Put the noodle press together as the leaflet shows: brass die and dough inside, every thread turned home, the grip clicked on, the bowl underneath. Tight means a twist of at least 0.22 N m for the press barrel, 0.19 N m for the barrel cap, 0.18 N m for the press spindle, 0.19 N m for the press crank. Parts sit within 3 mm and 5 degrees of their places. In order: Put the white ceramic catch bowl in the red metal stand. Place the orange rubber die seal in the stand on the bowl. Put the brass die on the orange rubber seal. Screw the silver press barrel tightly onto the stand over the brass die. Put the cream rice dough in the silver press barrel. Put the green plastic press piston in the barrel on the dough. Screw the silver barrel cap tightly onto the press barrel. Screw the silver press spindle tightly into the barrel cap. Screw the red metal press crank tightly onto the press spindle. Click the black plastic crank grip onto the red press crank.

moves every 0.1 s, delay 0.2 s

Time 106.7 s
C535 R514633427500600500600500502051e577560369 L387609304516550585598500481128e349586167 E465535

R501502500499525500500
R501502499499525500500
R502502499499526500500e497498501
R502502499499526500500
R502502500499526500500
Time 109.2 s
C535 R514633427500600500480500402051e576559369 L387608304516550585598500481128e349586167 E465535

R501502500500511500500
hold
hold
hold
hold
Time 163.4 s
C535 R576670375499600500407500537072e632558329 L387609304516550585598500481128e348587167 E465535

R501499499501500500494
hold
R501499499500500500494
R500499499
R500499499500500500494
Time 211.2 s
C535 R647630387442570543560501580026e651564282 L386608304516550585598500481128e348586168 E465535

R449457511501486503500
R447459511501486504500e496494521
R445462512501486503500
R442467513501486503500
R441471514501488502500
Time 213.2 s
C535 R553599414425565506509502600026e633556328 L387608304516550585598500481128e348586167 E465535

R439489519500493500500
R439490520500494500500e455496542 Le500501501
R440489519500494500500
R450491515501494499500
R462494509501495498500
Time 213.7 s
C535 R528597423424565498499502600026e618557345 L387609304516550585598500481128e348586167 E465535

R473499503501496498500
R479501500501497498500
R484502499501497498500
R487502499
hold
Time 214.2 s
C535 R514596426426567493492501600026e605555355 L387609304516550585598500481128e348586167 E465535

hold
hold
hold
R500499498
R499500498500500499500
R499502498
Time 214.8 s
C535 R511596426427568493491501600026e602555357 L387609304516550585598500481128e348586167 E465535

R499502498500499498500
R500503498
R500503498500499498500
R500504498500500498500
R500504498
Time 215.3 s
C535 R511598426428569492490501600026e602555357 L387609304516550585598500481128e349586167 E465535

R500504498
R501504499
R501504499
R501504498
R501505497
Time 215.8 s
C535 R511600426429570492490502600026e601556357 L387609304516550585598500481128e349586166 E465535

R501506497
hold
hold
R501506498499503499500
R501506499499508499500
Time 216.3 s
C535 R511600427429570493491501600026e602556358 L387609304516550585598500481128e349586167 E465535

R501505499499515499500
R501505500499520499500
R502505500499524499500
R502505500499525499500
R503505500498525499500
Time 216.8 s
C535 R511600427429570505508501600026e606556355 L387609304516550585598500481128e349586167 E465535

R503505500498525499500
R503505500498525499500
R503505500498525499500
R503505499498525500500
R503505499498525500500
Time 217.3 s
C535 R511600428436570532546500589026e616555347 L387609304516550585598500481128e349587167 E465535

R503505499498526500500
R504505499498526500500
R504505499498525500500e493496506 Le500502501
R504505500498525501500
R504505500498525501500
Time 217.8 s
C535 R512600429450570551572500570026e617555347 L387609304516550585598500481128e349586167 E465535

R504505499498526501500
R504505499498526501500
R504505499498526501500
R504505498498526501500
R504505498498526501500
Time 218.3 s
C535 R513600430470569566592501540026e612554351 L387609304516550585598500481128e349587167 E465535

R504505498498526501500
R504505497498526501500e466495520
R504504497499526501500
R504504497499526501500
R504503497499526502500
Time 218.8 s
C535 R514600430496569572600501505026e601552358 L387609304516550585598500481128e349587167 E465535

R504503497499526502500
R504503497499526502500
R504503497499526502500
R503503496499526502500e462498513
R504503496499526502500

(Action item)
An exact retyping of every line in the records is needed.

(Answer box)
Put the noodle press together as the leaflet shows: brass die and dough inside, every thread turned home, the grip clicked on, the bowl underneath. Tight means a twist of at least 0.22 N m for the press barrel, 0.19 N m for the barrel cap, 0.18 N m for the press spindle, 0.19 N m for the press crank. Parts sit within 3 mm and 5 degrees of their places. In order: Put the white ceramic catch bowl in the red metal stand. Place the orange rubber die seal in the stand on the bowl. Put the brass die on the orange rubber seal. Screw the silver press barrel tightly onto the stand over the brass die. Put the cream rice dough in the silver press barrel. Put the green plastic press piston in the barrel on the dough. Screw the silver barrel cap tightly onto the press barrel. Screw the silver press spindle tightly into the barrel cap. Screw the red metal press crank tightly onto the press spindle. Click the black plastic crank grip onto the red press crank.

moves every 0.1 s, delay 0.2 s

Time 106.7 s
C535 R514633427500600500600500502051e577560369 L387609304516550585598500481128e349586167 E465535

R501502500499525500500
R501502499499525500500
R502502499499526500500e497498501
R502502499499526500500
R502502500499526500500
Time 109.2 s
C535 R514633427500600500480500402051e576559369 L387608304516550585598500481128e349586167 E465535

R501502500500511500500
hold
hold
hold
hold
Time 163.4 s
C535 R576670375499600500407500537072e632558329 L387609304516550585598500481128e348587167 E465535

R501499499501500500494
hold
R501499499500500500494
R500499499
R500499499500500500494
Time 211.2 s
C535 R647630387442570543560501580026e651564282 L386608304516550585598500481128e348586168 E465535

R449457511501486503500
R447459511501486504500e496494521
R445462512501486503500
R442467513501486503500
R441471514501488502500
Time 213.2 s
C535 R553599414425565506509502600026e633556328 L387608304516550585598500481128e348586167 E465535

R439489519500493500500
R439490520500494500500e455496542 Le500501501
R440489519500494500500
R450491515501494499500
R462494509501495498500
Time 213.7 s
C535 R528597423424565498499502600026e618557345 L387609304516550585598500481128e348586167 E465535

R473499503501496498500
R479501500501497498500
R484502499501497498500
R487502499
hold
Time 214.2 s
C535 R514596426426567493492501600026e605555355 L387609304516550585598500481128e348586167 E465535

hold
hold
hold
R500499498
R499500498500500499500
R499502498
Time 214.8 s
C535 R511596426427568493491501600026e602555357 L387609304516550585598500481128e348586167 E465535

R499502498500499498500
R500503498
R500503498500499498500
R500504498500500498500
R500504498
Time 215.3 s
C535 R511598426428569492490501600026e602555357 L387609304516550585598500481128e349586167 E465535

R500504498
R501504499
R501504499
R501504498
R501505497
Time 215.8 s
C535 R511600426429570492490502600026e601556357 L387609304516550585598500481128e349586166 E465535

R501506497
hold
hold
R501506498499503499500
R501506499499508499500
Time 216.3 s
C535 R511600427429570493491501600026e602556358 L387609304516550585598500481128e349586167 E465535

R501505499499515499500
R501505500499520499500
R502505500499524499500
R502505500499525499500
R503505500498525499500
Time 216.8 s
C535 R511600427429570505508501600026e606556355 L387609304516550585598500481128e349586167 E465535

R503505500498525499500
R503505500498525499500
R503505500498525499500
R503505499498525500500
R503505499498525500500
Time 217.3 s
C535 R511600428436570532546500589026e616555347 L387609304516550585598500481128e349587167 E465535

R503505499498526500500
R504505499498526500500
R504505499498525500500e493496506 Le500502501
R504505500498525501500
R504505500498525501500
Time 217.8 s
C535 R512600429450570551572500570026e617555347 L387609304516550585598500481128e349586167 E465535

R504505499498526501500
R504505499498526501500
R504505499498526501500
R504505498498526501500
R504505498498526501500
Time 218.3 s
C535 R513600430470569566592501540026e612554351 L387609304516550585598500481128e349587167 E465535

R504505498498526501500
R504505497498526501500e466495520
R504504497499526501500
R504504497499526501500
R504503497499526502500
Time 218.8 s
C535 R514600430496569572600501505026e601552358 L387609304516550585598500481128e349587167 E465535

R504503497499526502500
R504503497499526502500
R504503497499526502500
R503503496499526502500e462498513
R504503496499526502500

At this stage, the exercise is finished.